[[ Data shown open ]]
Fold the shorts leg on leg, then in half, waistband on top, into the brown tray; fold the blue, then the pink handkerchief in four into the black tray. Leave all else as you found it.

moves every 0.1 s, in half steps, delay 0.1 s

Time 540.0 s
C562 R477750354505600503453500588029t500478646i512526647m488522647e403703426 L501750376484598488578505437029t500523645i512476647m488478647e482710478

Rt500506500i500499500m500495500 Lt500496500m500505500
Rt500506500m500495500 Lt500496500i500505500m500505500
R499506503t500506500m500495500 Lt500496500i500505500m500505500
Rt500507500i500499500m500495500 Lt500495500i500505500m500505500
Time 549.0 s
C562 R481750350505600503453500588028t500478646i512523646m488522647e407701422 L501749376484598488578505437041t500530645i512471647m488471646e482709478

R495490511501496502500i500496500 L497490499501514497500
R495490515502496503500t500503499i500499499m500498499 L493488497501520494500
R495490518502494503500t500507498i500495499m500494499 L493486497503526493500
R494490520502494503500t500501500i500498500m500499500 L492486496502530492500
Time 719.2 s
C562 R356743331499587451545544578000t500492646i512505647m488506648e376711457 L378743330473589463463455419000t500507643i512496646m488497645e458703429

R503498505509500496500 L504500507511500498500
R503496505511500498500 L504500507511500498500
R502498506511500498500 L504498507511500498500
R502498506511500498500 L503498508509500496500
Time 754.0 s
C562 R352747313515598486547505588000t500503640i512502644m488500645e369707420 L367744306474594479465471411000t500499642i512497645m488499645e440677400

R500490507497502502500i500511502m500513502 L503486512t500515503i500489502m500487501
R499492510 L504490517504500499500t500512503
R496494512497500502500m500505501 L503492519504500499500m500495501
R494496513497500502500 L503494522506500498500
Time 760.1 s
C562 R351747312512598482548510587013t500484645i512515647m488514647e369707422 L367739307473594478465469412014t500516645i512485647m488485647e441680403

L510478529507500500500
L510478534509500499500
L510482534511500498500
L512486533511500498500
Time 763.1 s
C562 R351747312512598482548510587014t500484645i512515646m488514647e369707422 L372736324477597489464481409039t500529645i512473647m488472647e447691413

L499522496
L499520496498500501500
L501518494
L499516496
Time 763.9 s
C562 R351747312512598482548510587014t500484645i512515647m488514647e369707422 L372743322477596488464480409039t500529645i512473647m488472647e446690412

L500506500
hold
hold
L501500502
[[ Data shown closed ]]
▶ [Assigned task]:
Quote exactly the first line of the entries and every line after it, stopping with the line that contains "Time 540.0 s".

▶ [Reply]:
Fold the shorts leg on leg, then in half, waistband on top, into the brown tray; fold the blue, then the pink handkerchief in four into the black tray. Leave all else as you found it.

moves every 0.1 s, in half steps, delay 0.1 s

Time 540.0 s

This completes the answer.